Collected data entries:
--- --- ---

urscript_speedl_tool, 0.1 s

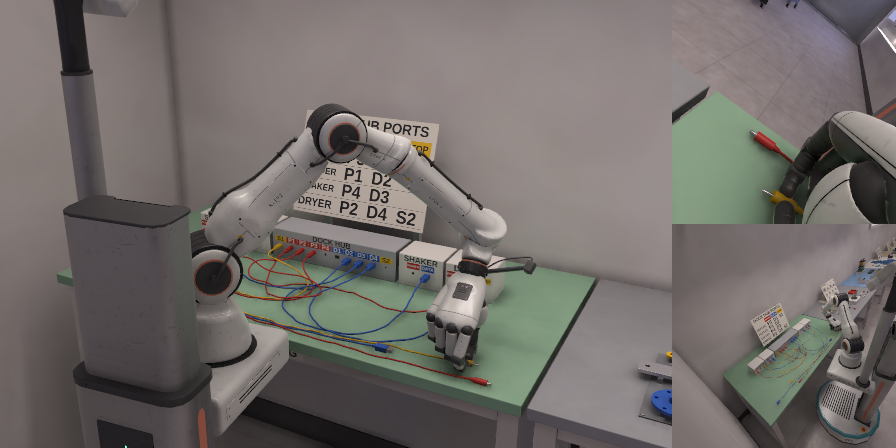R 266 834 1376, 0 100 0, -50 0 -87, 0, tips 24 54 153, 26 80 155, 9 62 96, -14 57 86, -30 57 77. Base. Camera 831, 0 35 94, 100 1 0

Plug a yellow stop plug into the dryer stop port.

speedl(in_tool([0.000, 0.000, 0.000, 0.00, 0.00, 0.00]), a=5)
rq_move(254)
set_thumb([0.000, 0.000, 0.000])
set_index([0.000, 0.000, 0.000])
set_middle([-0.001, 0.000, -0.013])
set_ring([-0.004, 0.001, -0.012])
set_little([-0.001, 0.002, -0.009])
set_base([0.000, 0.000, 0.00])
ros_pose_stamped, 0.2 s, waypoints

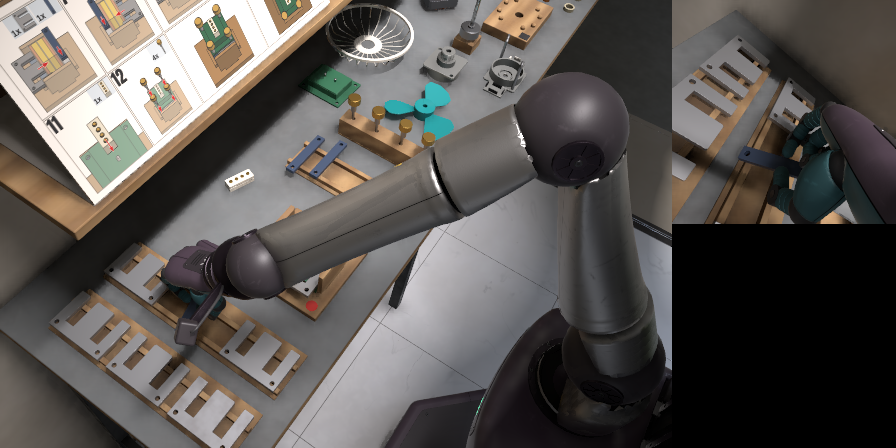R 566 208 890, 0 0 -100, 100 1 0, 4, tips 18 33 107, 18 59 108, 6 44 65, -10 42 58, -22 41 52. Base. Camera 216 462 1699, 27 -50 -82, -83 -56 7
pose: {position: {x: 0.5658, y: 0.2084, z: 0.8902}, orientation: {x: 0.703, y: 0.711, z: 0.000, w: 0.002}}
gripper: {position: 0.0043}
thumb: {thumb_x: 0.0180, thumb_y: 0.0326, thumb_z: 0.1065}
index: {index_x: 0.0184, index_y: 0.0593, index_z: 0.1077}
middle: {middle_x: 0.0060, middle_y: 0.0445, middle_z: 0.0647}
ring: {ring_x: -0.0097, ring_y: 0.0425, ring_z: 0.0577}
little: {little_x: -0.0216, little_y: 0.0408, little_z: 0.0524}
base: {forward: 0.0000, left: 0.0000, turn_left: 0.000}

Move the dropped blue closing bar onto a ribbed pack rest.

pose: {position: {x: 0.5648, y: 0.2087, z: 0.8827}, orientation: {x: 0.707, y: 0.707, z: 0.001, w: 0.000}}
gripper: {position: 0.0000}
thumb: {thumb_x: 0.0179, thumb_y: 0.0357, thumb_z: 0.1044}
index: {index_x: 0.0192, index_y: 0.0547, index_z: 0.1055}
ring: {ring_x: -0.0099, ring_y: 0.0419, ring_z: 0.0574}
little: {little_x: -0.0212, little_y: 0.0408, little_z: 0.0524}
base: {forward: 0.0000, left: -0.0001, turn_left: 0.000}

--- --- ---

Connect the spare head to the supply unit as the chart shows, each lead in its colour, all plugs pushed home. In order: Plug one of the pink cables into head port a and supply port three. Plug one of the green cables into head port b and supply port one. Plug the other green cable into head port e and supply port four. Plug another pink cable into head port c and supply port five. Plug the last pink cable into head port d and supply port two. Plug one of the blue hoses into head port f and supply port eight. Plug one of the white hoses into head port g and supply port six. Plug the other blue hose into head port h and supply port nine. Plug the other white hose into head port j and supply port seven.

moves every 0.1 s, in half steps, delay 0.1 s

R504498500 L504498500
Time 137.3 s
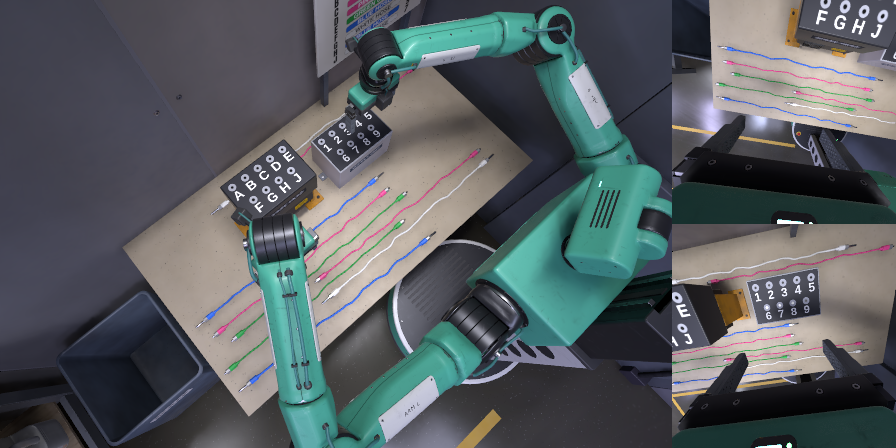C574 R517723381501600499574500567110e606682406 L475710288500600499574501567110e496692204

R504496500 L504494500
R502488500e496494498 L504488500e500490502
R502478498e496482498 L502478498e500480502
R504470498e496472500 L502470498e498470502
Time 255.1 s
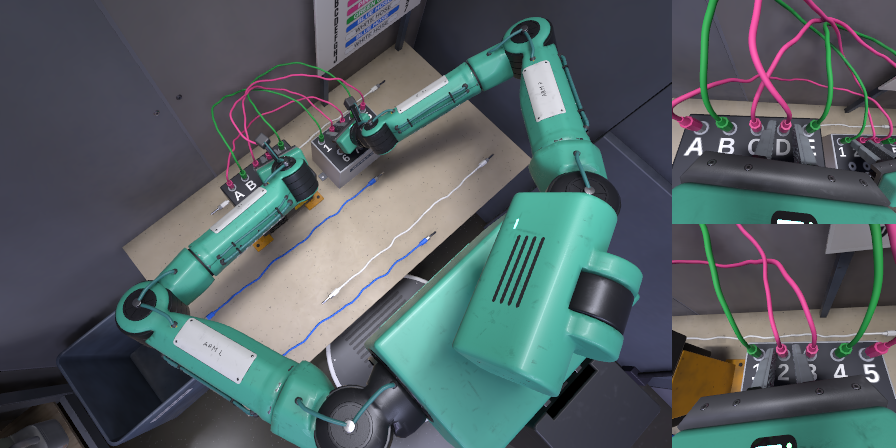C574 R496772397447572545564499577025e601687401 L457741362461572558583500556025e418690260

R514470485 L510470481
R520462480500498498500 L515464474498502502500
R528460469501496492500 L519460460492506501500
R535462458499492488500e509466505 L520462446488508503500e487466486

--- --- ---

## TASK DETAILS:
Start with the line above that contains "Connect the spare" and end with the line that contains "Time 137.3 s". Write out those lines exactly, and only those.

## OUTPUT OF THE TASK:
Connect the spare head to the supply unit as the chart shows, each lead in its colour, all plugs pushed home. In order: Plug one of the pink cables into head port a and supply port three. Plug one of the green cables into head port b and supply port one. Plug the other green cable into head port e and supply port four. Plug another pink cable into head port c and supply port five. Plug the last pink cable into head port d and supply port two. Plug one of the blue hoses into head port f and supply port eight. Plug one of the white hoses into head port g and supply port six. Plug the other blue hose into head port h and supply port nine. Plug the other white hose into head port j and supply port seven.

moves every 0.1 s, in half steps, delay 0.1 s

R504498500 L504498500
Time 137.3 s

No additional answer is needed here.